In April 2018, he published his first book, ¿Y si fueras tú? (What if it were you?), with Vínculo Editorial, co-written with Patricia Estellés, addressing school bullying and how to combat it.

In February 2018, after nearly three years, he was able to legally change his documents.

In December 2020, he was part of the short film jury at the 6th edition of Mostra La Ploma - Film and Culture Festival for Sexual, Gender and Family Diversity, organized by Col·lectiu Lambda, awarding Transversales directed by Jorge Garrido.

===Political career===

Montoro began his political journey with Compromís in the 2014 elections, appearing on the party's list for Paiporta, headed by Isabel Martín, who became mayor. He joined the governing team as councillor for Transparency, Modernization, and Citizen Participation, later taking on Social Welfare and Equality from 2015 to 2019.

In January 2018, he became the first transgender councillor in the Valencian Community, and the first openly trans councillor in Spain. At 22, he was also the youngest councillor in Paiporta at that time. He denounced online attacks over his gender identity.

He ran in the Compromís primaries for the Valencian Parliament in the Valencia constituency ahead of the 2019 elections.

In the May 2019 municipal elections, he was re-elected councillor in Paiporta with Compromís, led again by Mayor Isabel Martín. Their list was the second most voted.

On September 24, 2020, he resigned from his councillor role in Paiporta due to professional circumstances. He remained politically active, involved in a February 2022 dispute between Compromís and Daniela Requena, LGTBI secretary of the PSOE-PSPV, over a statement.

In December 2022, during the debate on the Law 4/2023 for Real and Effective Equality of Trans People and Guarantee of LGTBI Rights, Compromís MP Joan Baldoví gave his speech time to Montoro, who read his statement from the Spanish Parliament podium in support of the law, which passed in February 2023 with 191 votes in favor, 60 against, and 91 abstentions after over six months of debate.

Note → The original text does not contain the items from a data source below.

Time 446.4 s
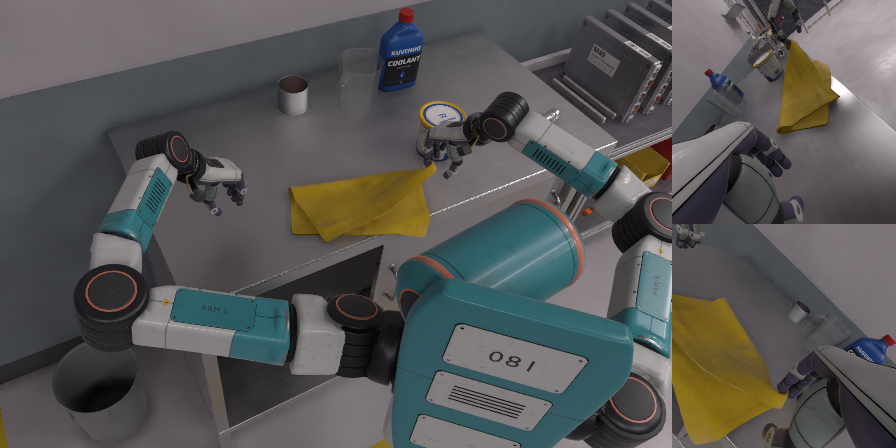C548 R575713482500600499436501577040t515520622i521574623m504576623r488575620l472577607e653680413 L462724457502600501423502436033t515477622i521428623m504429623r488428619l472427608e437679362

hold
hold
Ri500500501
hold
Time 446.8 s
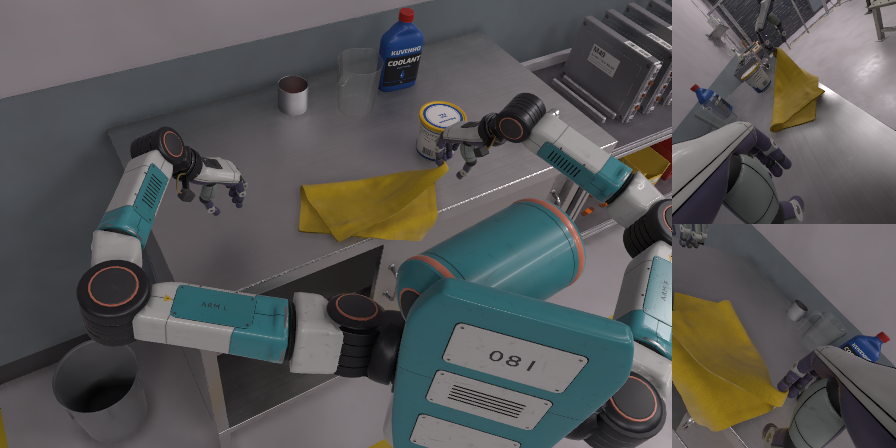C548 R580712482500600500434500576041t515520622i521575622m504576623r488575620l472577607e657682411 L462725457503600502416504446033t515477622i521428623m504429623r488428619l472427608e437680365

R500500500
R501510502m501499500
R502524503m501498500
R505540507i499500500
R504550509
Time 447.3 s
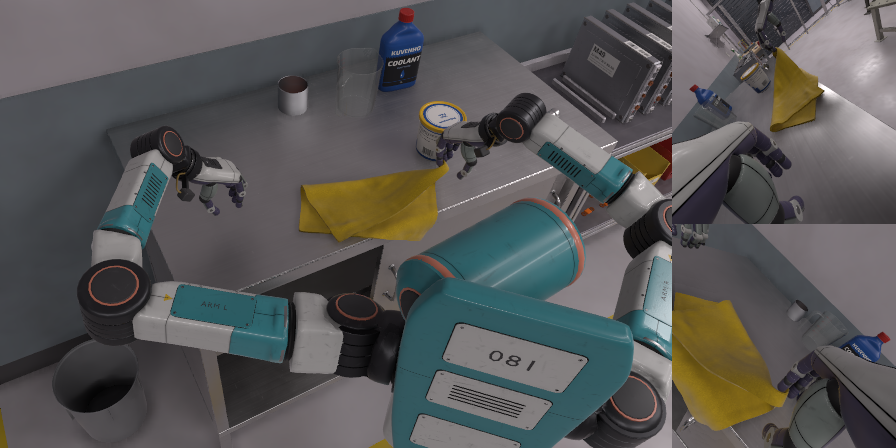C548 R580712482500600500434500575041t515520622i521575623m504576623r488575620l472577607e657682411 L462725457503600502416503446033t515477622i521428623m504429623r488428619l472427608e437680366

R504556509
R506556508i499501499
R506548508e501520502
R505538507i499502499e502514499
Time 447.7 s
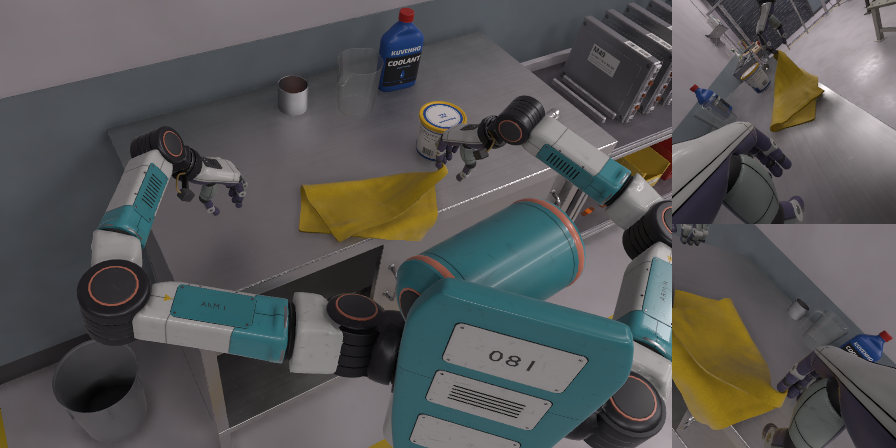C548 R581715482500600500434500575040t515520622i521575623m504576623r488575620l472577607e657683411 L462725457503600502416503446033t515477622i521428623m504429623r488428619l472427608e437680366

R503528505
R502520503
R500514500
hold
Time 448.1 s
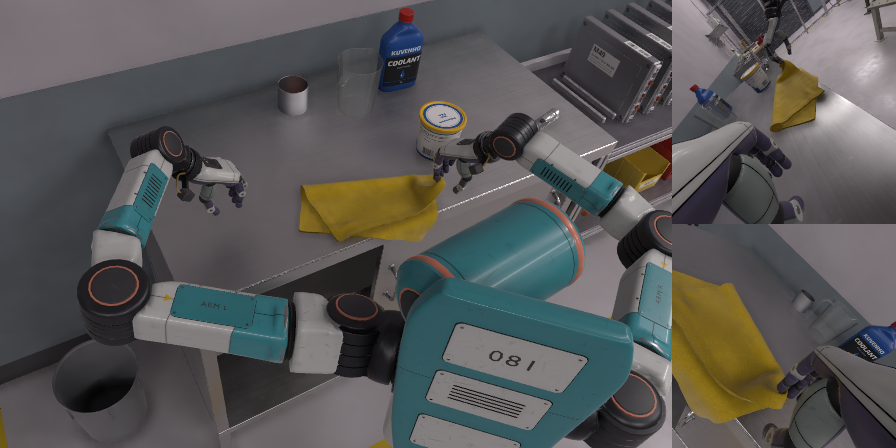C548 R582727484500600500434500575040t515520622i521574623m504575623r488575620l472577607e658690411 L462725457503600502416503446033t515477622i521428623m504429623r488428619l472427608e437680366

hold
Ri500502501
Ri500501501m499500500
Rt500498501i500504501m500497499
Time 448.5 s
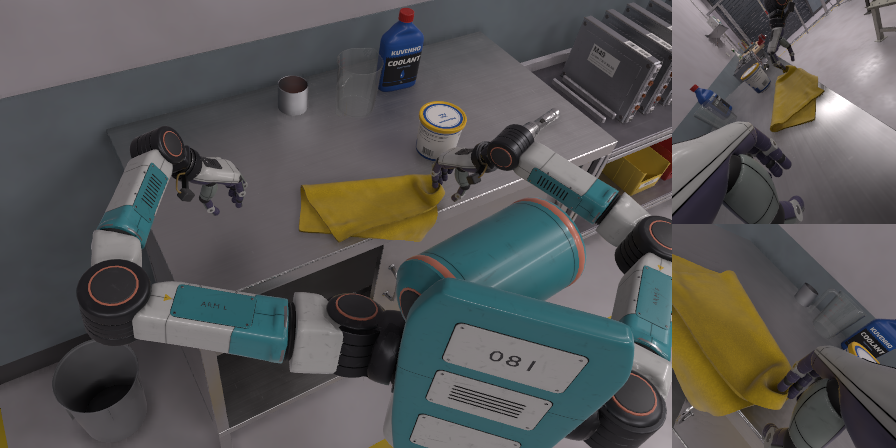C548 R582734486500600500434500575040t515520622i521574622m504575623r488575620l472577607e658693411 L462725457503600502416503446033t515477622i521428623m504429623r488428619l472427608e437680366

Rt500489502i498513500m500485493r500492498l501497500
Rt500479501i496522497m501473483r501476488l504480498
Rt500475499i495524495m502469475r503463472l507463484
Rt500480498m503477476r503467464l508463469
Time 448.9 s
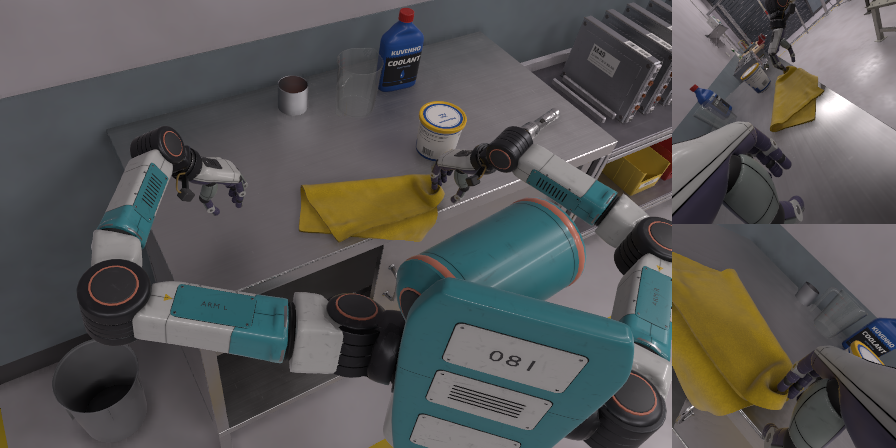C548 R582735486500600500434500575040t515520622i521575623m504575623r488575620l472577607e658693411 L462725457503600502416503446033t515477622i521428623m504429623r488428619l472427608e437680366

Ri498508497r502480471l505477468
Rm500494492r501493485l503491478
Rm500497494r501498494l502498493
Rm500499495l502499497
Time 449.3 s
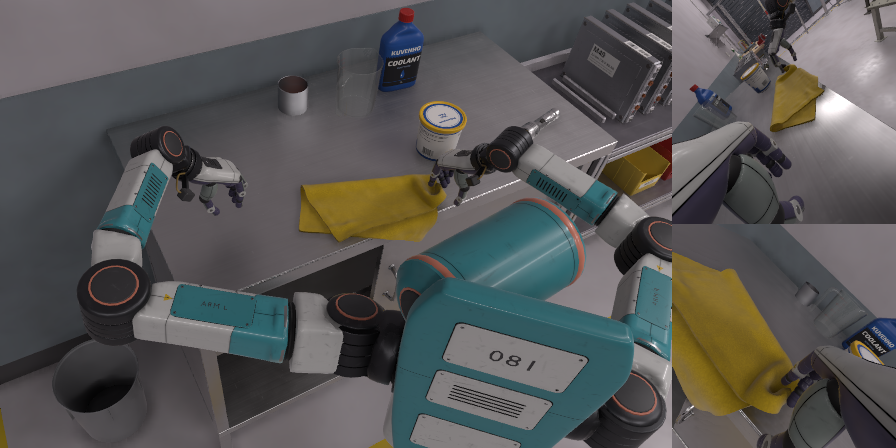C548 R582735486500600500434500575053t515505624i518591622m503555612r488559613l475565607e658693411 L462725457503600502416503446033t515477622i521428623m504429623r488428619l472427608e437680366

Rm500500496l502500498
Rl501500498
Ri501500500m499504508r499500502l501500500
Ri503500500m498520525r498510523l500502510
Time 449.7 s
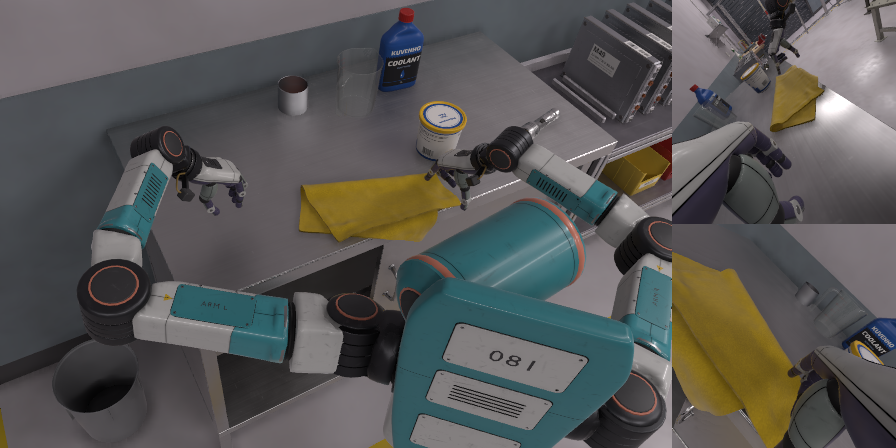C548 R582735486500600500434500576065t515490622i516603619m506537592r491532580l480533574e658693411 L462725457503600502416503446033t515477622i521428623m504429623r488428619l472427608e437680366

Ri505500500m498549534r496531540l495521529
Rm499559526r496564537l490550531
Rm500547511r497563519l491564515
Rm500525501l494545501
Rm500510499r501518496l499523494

In May 2023, Montoro was the target of a transphobic attack by VOX councillor Daniel Furió in Paiporta, who called the LGBT community “filthy trash” and directly insulted Montoro in a video on social media. The video was quickly condemned by Compromís Paiporta, who demanded its removal.

==Awards and recognition==

The magazine Shangay named him one of the six most relevant LGBT youth activists of 2018, alongside figures like directors of La llamada, Javier Calvo and Javier Ambrossi, and poet Elvira Sastre.

That same year, he was the flag-bearer of the Thematic Year on trans realities of the Federación Estatal de Lesbianas, Gays, Transexuales y Bisexuales ('National Federation of Lesbians, Gays, Trans and Bisexuals', FELGTB).

In October 2024, FELGTB awarded him the 2024 Pluma Award, along with journalist Nerea Pérez de las Heras and influencer Perra de Satán, "for his LGTBI+ activism and visibility, becoming a reference for trans youth. Also for defending LGTBI+ rights through institutional politics, being the first openly trans councillor in Spain".